Nonhle Mbuthuma: “The Amadiba community never rests. People experience sleeping in the bush and in the fields, but we have houses. People say now that our blankets are eaten by our cows.”
Mtentu is one village of five affected by the mining application lodged again by TEM in March last year. TEM is a SA partner of the Australian mining company Mineral Resource Commodities, MRC. Mtentu is located in the far south of the 22km/1.5km long coast line where TEM wants to do opencast mining for titanium minerals. This is the so called Xolobeni project, named after the central village. The community doesn’t want mining or more “EIA”
We have in many statements before told media about the shootings during Christmas in the area, and the attacks against our Headwoman and targeted crisis committee families. The four men arrested for those attacks are out on bail. Their trial is now scheduled for 8 April in Mbizana.
****
In the lore of developmental social work there is a popular development parable that essential boils down to this: “It is good to rescue babies at peril carried down a crocodile infested river. But it is better to go upstream to examine the circumstances that got them tossed into the river in the first place.”

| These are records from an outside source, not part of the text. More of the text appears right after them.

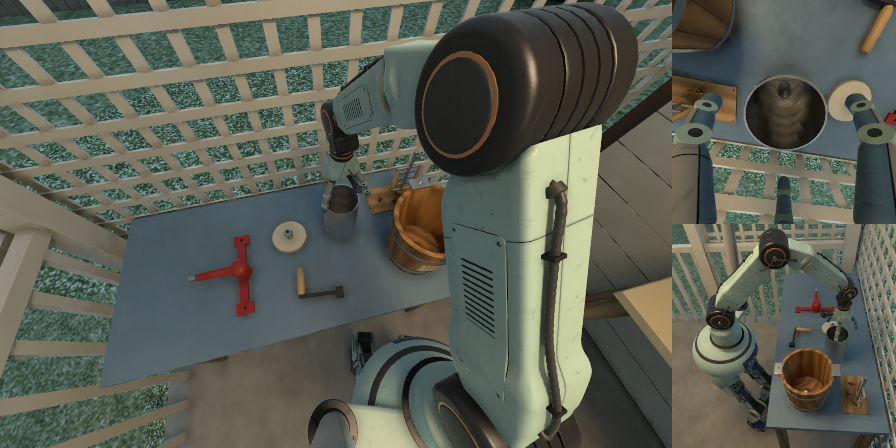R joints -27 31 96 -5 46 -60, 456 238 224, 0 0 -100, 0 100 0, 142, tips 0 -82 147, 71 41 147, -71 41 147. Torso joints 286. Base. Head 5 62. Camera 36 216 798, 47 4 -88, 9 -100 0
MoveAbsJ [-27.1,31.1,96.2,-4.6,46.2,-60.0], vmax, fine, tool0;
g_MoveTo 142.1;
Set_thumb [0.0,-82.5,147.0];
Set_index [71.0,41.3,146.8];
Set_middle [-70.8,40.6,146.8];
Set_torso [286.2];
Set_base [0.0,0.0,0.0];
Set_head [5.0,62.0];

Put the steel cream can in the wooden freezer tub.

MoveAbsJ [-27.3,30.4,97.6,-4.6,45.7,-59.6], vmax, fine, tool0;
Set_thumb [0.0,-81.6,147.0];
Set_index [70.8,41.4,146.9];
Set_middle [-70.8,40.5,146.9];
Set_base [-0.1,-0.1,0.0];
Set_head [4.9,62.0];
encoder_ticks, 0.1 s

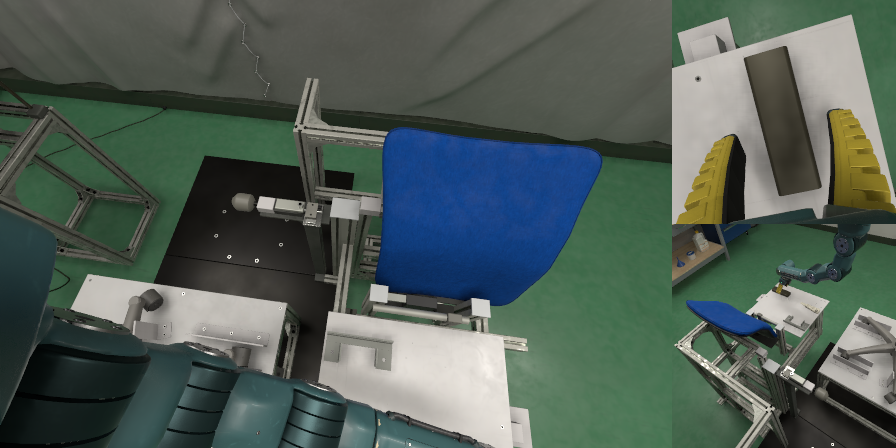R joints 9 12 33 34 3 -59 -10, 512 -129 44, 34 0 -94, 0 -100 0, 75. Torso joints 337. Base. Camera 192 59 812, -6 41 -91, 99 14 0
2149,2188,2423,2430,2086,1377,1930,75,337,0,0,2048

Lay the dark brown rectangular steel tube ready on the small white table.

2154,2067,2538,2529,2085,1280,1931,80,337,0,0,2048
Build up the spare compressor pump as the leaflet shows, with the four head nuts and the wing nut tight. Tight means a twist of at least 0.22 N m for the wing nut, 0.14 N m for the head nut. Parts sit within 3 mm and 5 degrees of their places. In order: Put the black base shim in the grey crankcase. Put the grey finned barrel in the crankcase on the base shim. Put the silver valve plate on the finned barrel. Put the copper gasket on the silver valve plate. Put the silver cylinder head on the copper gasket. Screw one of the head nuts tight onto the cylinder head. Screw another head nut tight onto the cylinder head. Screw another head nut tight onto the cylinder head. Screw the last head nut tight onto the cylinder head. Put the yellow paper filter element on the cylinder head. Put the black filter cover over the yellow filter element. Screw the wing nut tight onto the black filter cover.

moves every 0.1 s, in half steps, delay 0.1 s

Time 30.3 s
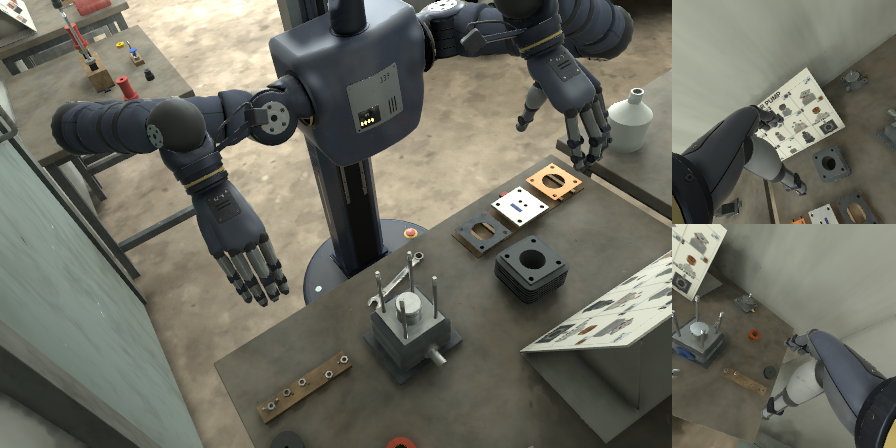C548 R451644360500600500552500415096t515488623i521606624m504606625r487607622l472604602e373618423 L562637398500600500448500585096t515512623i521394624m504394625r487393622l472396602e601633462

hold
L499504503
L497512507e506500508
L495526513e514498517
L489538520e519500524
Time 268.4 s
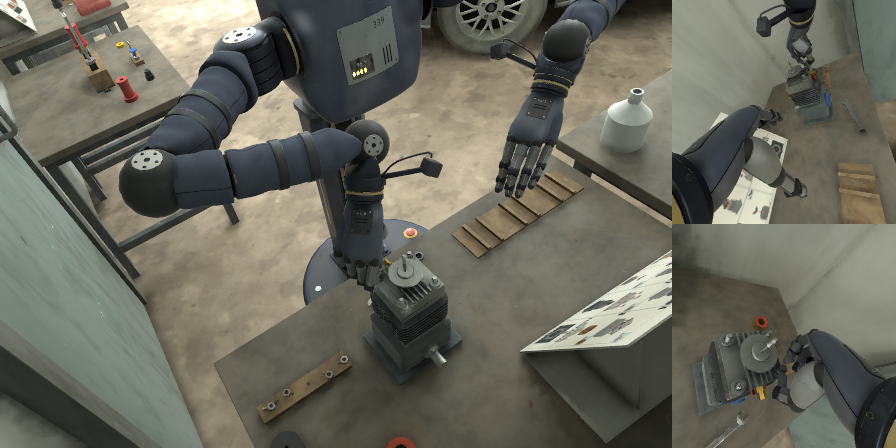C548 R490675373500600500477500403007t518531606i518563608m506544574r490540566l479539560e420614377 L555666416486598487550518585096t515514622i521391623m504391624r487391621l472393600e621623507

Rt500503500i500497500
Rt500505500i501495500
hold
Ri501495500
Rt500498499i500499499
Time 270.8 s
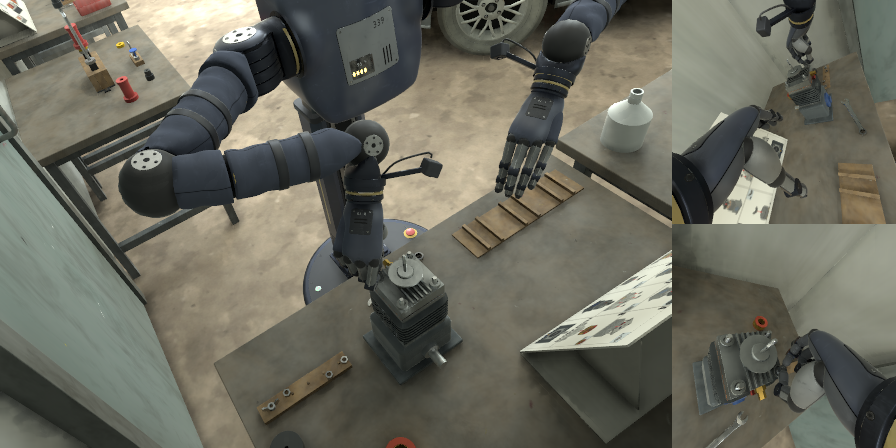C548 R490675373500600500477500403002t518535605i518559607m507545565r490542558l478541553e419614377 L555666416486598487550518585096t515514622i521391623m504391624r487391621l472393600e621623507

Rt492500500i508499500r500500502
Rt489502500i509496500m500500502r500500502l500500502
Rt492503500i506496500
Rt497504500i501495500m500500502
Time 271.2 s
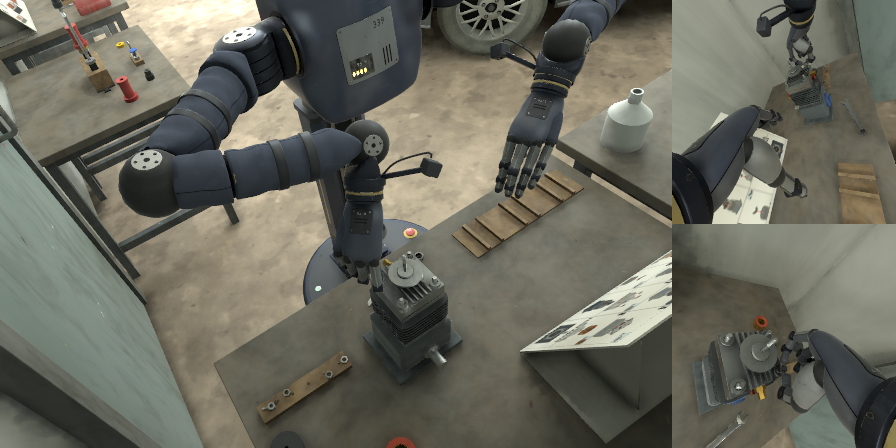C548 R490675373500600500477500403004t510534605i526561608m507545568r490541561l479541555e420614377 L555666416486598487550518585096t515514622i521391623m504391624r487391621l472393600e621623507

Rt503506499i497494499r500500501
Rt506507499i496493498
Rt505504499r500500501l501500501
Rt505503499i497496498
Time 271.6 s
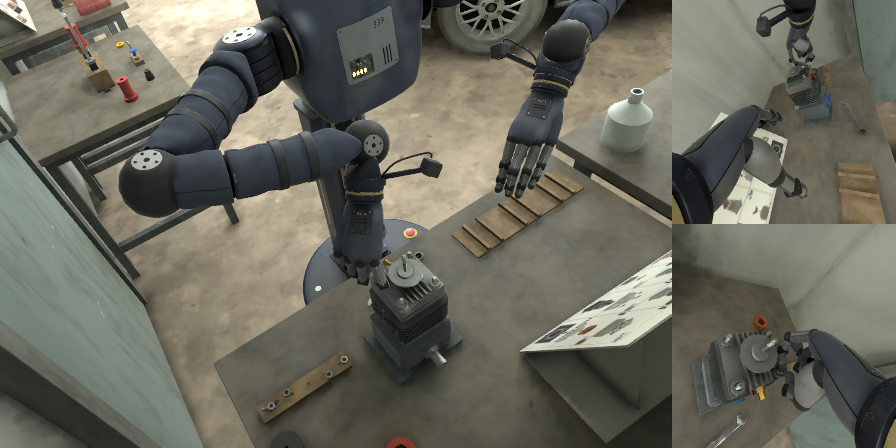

The Amadiba know full well what the upstream conditions are that cause their children to be vulnerable. It is not the fact that titanium lies in abundance beneath their ancestral home. It is the historical track record of the mining industry which has yet to produce a single instance anywhere in the world, which unequivocally demonstrates that any rural community anywhere has collectively benefited from being uprooted and resettled to make way for a mine. It has never happened anywhere. It is for that reason the Amadiba coastal resident have resolved that the titanium that lies buried with their ancestors will forever remain ‘unobtanium’.
If the Amadiba are to prevail they will need privileged urbanites and the media to support them and recognise that the fictional universe of Avatar comes home and down to earth on the Wild Coast. Their story is our story too.
Richard Poplak, you should be writing this not me. Please, if not your pen, we need your titanium bionic leg to come help the Amadiba kick MRC’s butts out of Xolobeni.